M47 has been discovered now in June 2009... (8 months after M45 & M46).

I'm guessing that the decrease in times between discoveries can be directly attributed to Moore's Law. I wonder though... does this mean that we can expect M48 to be discovered within the next 6 months?

By the way, Chris Caldwell's pages can found here.

PostPosted: Tue Jun 16, 2009 7:50 am
by Warped
stackoverflow wrote:This is incredible! And so soon too. 8)

I just went to the GIMPS website and find this of particular interest:
M44 was discovered in September 2006...
M45 & M46 were discovered in August/September 2008... (2 years later after M44).
M47 has been discovered now in June 2009... (8 months after M45 & M46).
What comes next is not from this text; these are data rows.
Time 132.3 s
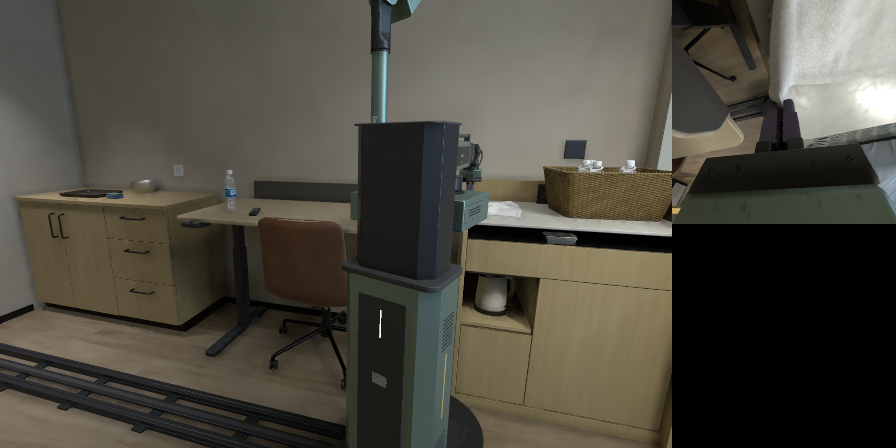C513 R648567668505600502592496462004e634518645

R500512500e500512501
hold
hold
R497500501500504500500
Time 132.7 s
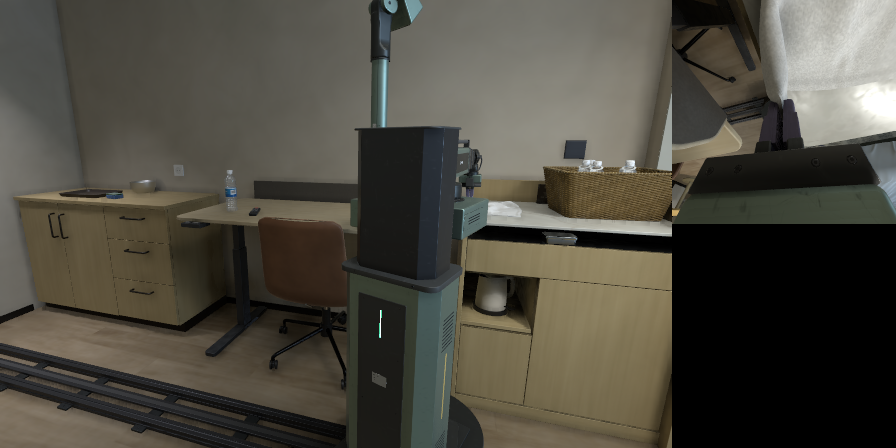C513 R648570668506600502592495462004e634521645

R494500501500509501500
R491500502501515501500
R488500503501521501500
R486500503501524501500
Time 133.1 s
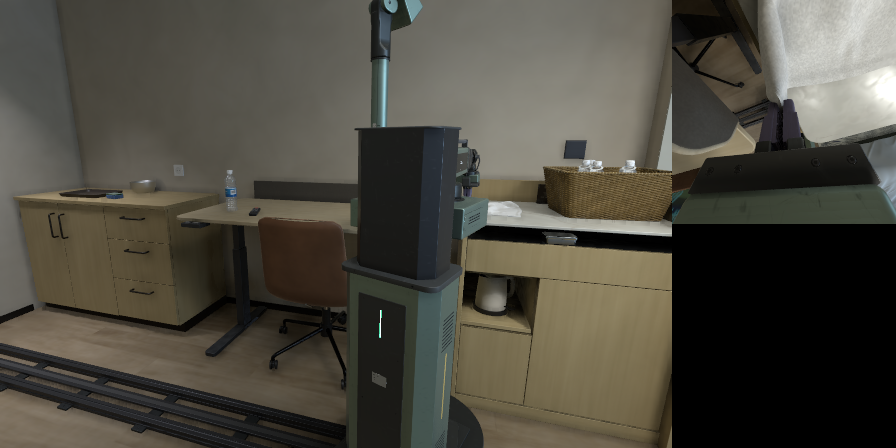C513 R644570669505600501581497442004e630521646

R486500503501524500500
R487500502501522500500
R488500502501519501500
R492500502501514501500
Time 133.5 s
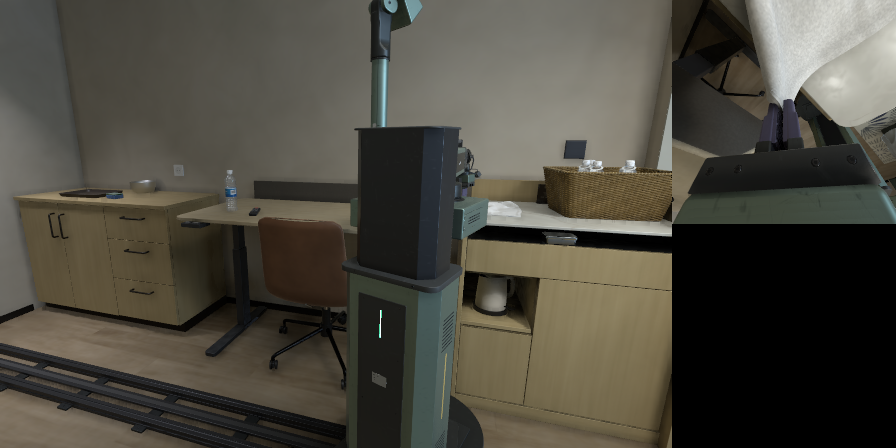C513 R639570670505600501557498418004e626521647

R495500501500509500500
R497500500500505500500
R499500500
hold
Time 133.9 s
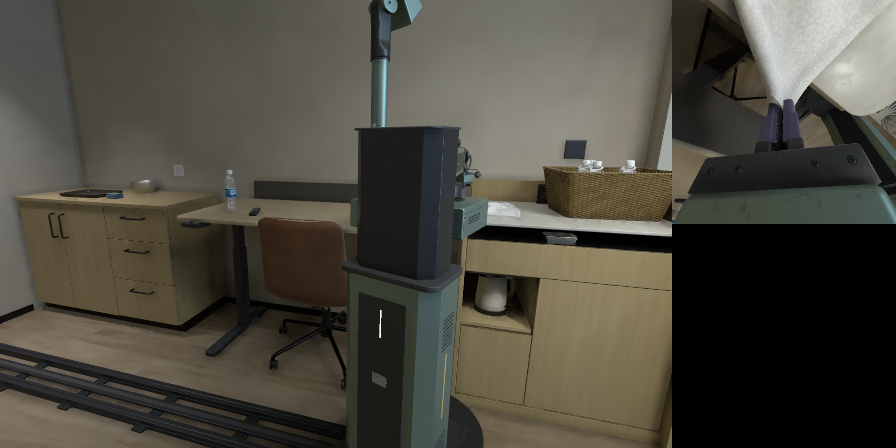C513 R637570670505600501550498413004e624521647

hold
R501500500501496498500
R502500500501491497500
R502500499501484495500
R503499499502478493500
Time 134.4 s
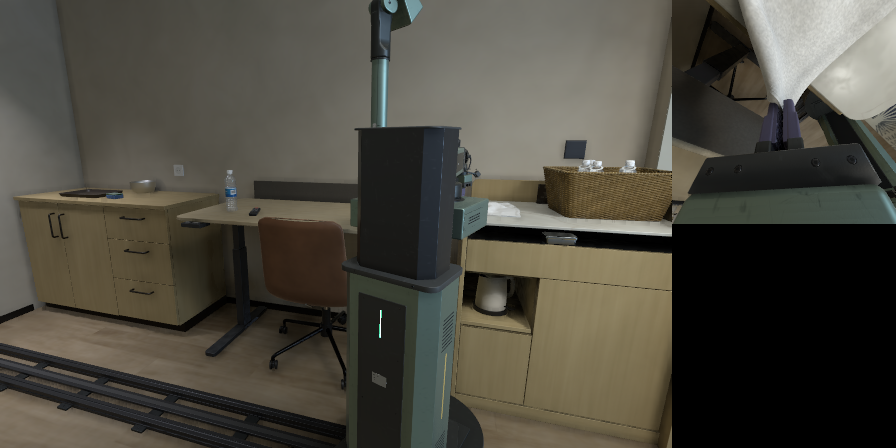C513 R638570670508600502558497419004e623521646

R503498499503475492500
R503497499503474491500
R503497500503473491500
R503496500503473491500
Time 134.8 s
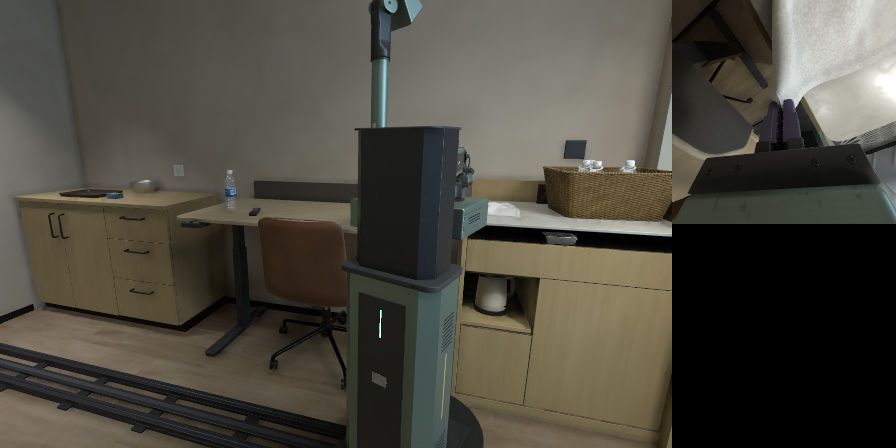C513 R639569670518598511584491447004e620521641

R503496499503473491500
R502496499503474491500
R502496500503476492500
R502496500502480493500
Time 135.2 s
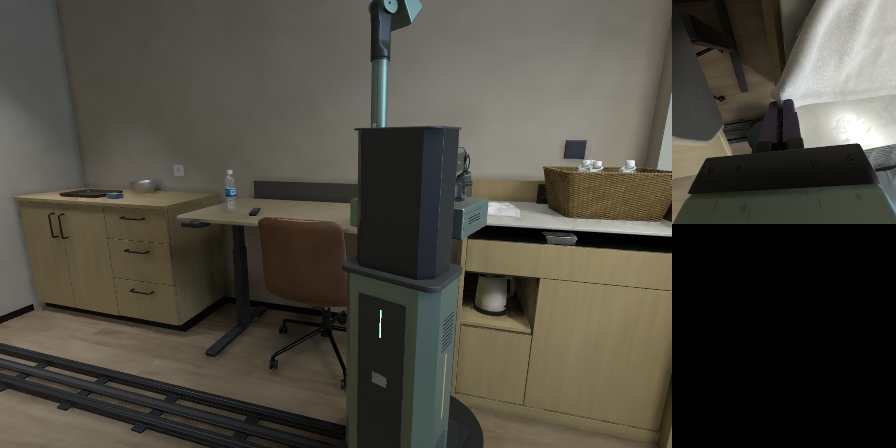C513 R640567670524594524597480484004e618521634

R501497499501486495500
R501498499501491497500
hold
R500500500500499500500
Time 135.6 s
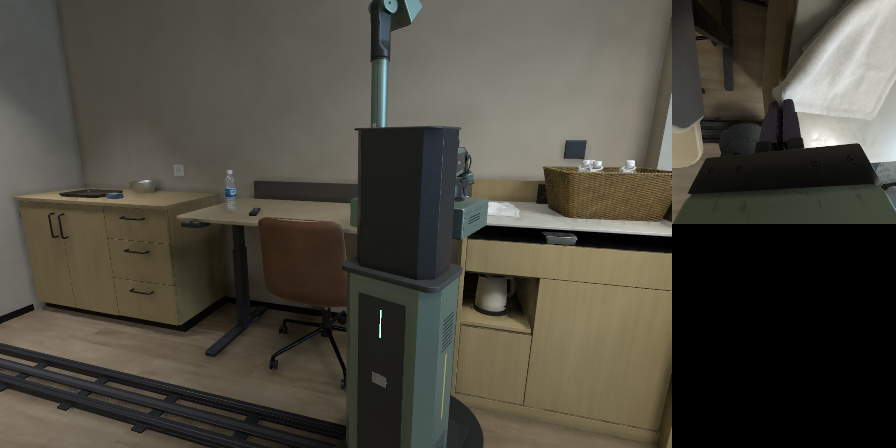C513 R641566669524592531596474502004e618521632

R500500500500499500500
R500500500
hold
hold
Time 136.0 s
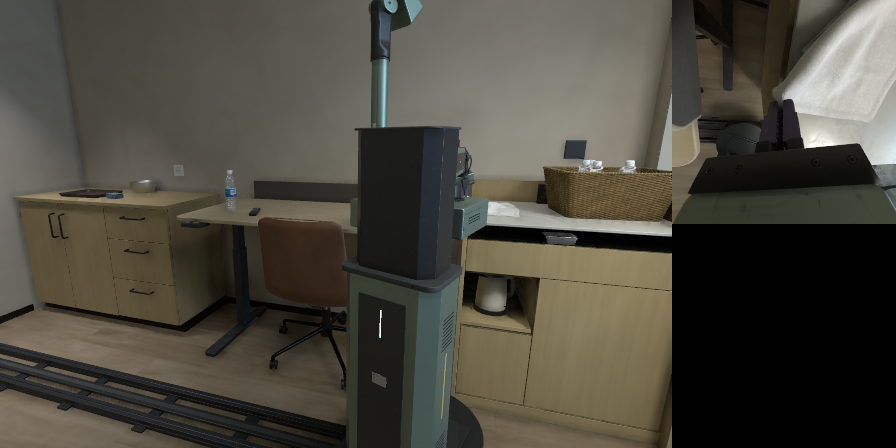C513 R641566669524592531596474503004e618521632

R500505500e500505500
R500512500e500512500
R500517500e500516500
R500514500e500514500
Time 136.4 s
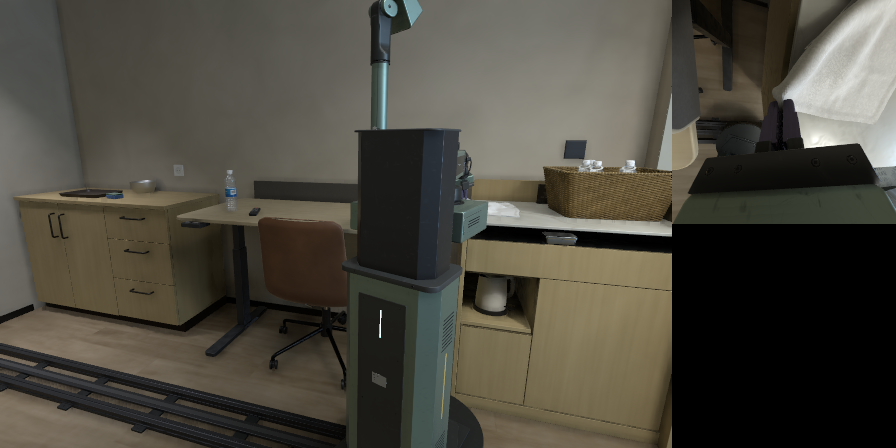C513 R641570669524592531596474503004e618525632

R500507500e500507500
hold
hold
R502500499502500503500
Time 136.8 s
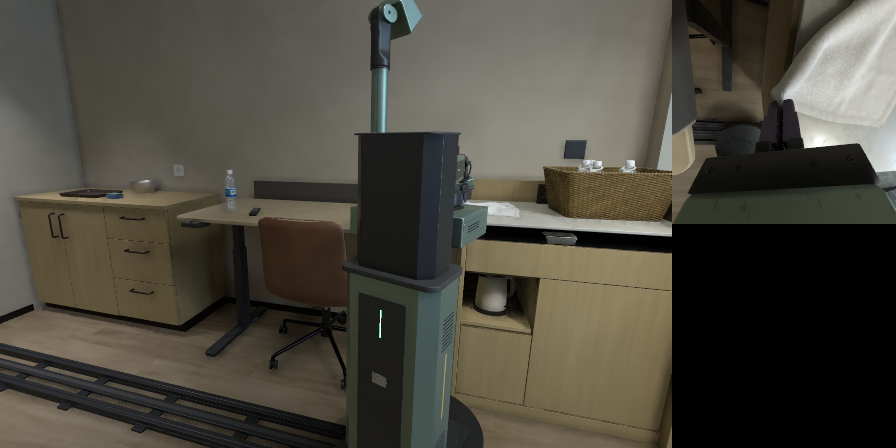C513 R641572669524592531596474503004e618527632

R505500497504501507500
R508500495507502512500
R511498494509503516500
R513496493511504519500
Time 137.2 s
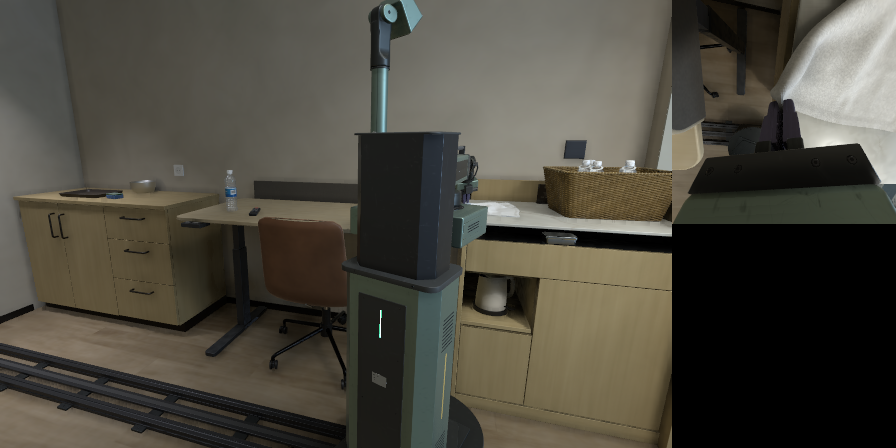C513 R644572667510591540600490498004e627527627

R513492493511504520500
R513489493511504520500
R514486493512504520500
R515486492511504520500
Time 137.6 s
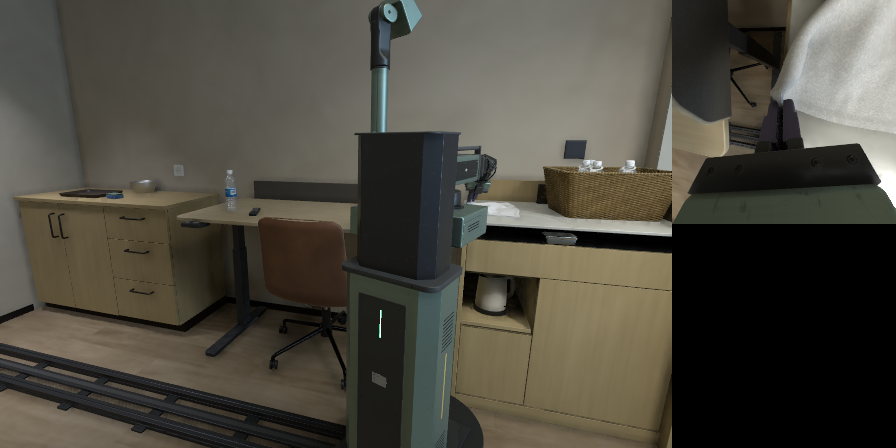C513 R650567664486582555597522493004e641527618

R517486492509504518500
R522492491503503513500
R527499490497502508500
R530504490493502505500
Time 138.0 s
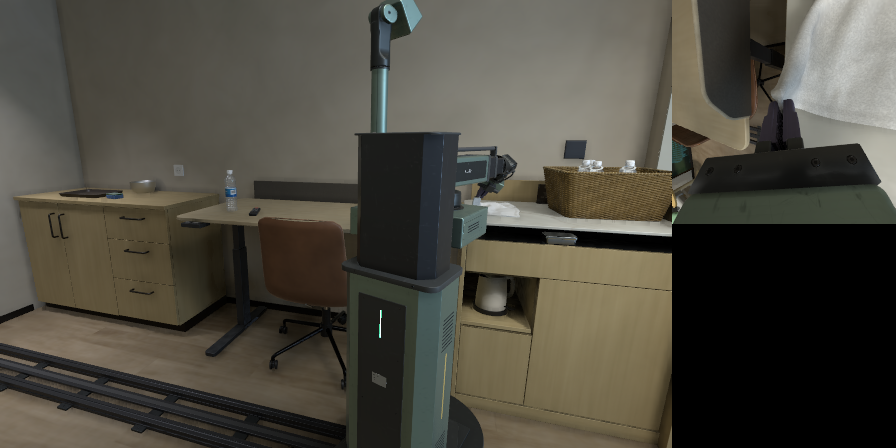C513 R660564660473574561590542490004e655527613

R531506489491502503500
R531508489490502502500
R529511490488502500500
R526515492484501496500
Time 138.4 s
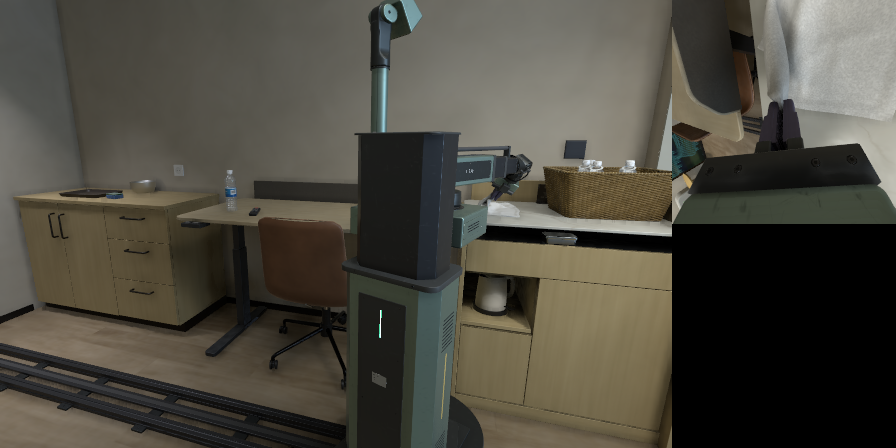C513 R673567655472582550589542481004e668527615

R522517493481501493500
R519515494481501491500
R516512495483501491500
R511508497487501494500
I'm guessing that the decrease in times between discoveries can be directly attributed to Moore's Law. I wonder though... does this mean that we can expect M48 to be discovered within the next 6 months?

By the way, Chris Caldwell's pages can found here.


The distribution of primes is random, if the "experts" are to be believed. The discovery of the latest Mersenne Prime was announced and discussed in some detail here. On the 4th page there's quite a bit of discussion about the distribution of primes. It seems that it is something of a coincidence. It's also interesting to note that the prime was actually discovered in April and nobody noticed until now!

Certainly, Moore's law helps to get the crunching done quicker than would otherwise have been the case, but the amount of work needed as the numbers get bigger goes up dramatically. The next big target is a prime with 100 million digits. This will, with modern PC's take something like 5 years to test just one number in the hope it may be prime! In that time, technology will have moved on quite a bit and the computer doing the work will likely have died of exhaustion. Most would agree that it's better to wait until the technology catches up. In any case, there are many tests to be conducted on much smaller numbers.

PostPosted: Mon Jul 13, 2009 10:14 pm
by stackoverflow
Warped wrote:The next big target is a prime with 100 million digits. This will, with modern PC's take something like 5 years to test just one number in the hope it may be prime!


Good grief!!! :shock: So a machine running that long would probably have to run during the hot summer too, and therefore need a sophisticated cooling system?


Warped wrote:In that time, technology will have moved on quite a bit and the computer doing the work will likely have died of exhaustion. Most would agree that it's better to wait until the technology catches up. In any case, there are many tests to be conducted on much smaller numbers.


Perhaps, but that would require waiting a long time would it not? Is it not possible to break up workunits so that multiple machines work on a single number? This would introduce other problems, like having to wait for machines to finish before results can be collated, but I'd imagine that it would allow us to go in search of that elusive 100 million digit number.